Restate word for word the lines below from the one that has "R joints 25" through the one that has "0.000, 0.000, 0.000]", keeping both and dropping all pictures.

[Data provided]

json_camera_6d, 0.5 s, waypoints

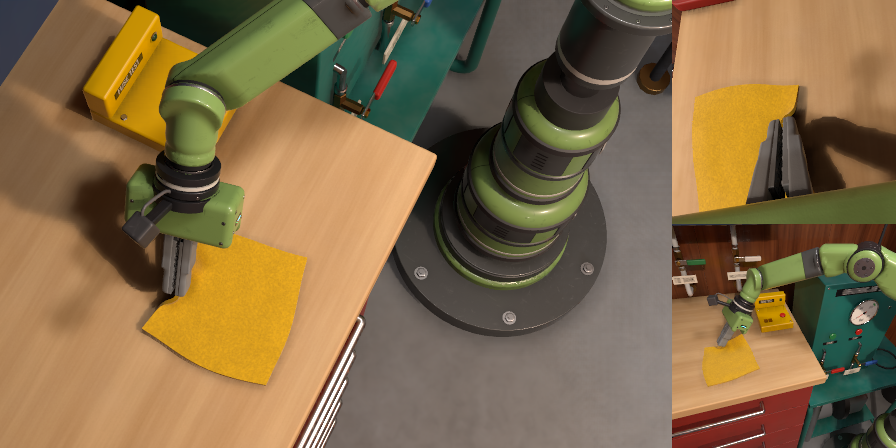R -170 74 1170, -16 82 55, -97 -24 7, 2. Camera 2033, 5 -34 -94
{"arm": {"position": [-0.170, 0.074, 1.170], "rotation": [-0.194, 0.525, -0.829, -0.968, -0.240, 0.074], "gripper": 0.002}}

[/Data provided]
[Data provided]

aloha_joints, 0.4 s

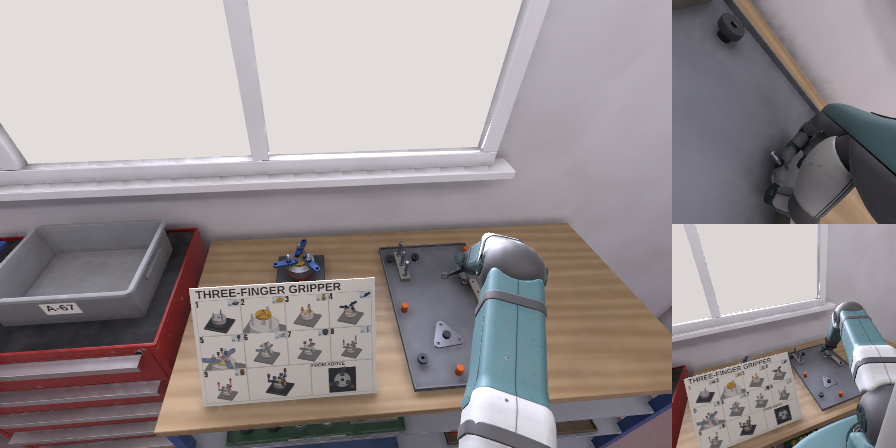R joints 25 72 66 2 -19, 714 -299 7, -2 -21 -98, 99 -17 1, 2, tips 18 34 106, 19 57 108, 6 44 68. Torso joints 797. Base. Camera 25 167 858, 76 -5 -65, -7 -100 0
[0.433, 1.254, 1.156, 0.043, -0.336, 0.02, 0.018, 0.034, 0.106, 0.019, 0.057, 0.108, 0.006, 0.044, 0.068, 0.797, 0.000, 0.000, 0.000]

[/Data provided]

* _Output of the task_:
R joints 25 72 66 2 -19, 714 -299 7, -2 -21 -98, 99 -17 1, 2, tips 18 34 106, 19 57 108, 6 44 68. Torso joints 797. Base. Camera 25 167 858, 76 -5 -65, -7 -100 0
[0.433, 1.254, 1.156, 0.043, -0.336, 0.02, 0.018, 0.034, 0.106, 0.019, 0.057, 0.108, 0.006, 0.044, 0.068, 0.797, 0.000, 0.000, 0.000]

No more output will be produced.